Басурманка | Страница: 26

  • Georgia
  • Verdana
  • Tahoma
  • Symbol
  • Arial
16
px

Торопливо зачерпнув полную кружечку, употреблявшуюся для полоскания рта, Женя поднесла ее Сереже.

– Сперва ты, потом я.

Юноша покорно выпил. Кружка уже много раз перешла от Сережи к Жене и обратно, между тем воды оставалась еще добрая четверть.

Добросовестно было выпито еще по две порции. Каждый новый глоток требовал, по-видимому, все больших усилий. Сережа озабоченно глянул на дно миски; туда же был устремлен и тревожный взгляд Жени.

– А что, может быть, еще кому-нибудь дать воды? – робко предложил Сережа.

– А кому? – невольно поддаваясь искушению разрешить так просто непосильную, казалось, для них двоих задачу, осведомилась Женя.

– Не знаю, право… Может, няне, Китти?.. – неуверенно, еще более робко продолжал юноша.

Минуту Женя колебалась. Соблазн был велик: количество выпитой воды тяготило ее.

– Нет, нет! – вдруг энергично запротестовала она. – Ни за что!.. Нашу воду, которой я благословляла тебя?! Ни за что! Да тут уж совсем немножко осталось, кружечки по две, не более.

Зачерпнув снова, она торопливо выпила одну, поднеся вторую Сергею. Несмотря на искреннее желание не огорчить, пожалуй, даже не оскорбить девочку, Сережа чувствовал, что не в состоянии безнаказанно сделать ни одного лишнего глотка.

– Прости, Женечка, не могу, совсем не могу больше, – виновато пробормотал он.

– Ну, тогда я все допью! – решительно проговорила Женя и, закрыв глаза, самоотверженно залпом осушила оставшуюся в миске воду.

– Теперь… простимся… – несколько отдышавшись и придя в себя, промолвила девочка; последнее слово застряло у нее в горле. – А то кто-нибудь войдет, а я хочу, чтобы только мы двое. Сперва дай хорошенько-хорошенько, долго-предолго наглядеться на тебя, – Женя двумя руками взяла голову Сережи, – чтобы запомнить… каждую черточку, каждую жилочку, ведь когда-то опять… увидимся.

Пристально, любовно и грустно, не отрываясь, смотрела Женя в это дорогое ей лицо; поспешно, нетерпеливо смахивала она набегавшие слезы, мешавшие в эти последние, сосчитанные минуты наглядеться «в запас», на долго-долго, до новой встречи.

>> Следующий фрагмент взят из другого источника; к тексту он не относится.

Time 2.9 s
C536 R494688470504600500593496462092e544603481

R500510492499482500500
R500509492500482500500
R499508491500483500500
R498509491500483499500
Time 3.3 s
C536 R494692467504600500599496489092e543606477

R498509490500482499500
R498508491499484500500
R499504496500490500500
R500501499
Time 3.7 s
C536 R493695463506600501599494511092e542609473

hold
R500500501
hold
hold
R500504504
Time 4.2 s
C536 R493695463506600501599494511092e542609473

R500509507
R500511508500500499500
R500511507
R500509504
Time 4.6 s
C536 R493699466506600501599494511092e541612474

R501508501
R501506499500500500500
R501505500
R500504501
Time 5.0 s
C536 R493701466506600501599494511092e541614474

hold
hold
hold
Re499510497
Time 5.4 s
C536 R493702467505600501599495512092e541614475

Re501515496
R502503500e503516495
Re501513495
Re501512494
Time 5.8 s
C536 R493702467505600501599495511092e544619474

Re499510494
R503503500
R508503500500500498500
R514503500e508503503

– А теперь скажи, что ты меня любишь, что простил мне все, все простил: и то, что я сказала тогда у мама́ в будуаре, и… что… я басурманка… Сережа, ведь я не виновата! Я так, так ненавижу их! А вас, тебя, я так люблю, так люблю!.. Я все время буду думать о тебе, каждую ночь буду вставать и молиться. Именно ночью, когда кругом тихо, никого, только я да Бог. Лицо у Него тогда особенно доброе, кажется, Он все-все сделает, что ни попроси. Вот я и буду просить сохранить папа́, Китти, тебя, моего дорогого, моего любимого, самого любимого. Ну, скажи, скажи, что ты любишь, не сердишься, крепко-крепко любишь!..

Торопливо и страстно сыпала девочка словами; душа была переполнена, а точных выражений не находилось; нескладно, повторяясь, твердила она одно и то же.

– Люблю, крепко люблю своего дорогого золотого Жучка, своего маленького, хорошего, – растроганно говорил Сережа.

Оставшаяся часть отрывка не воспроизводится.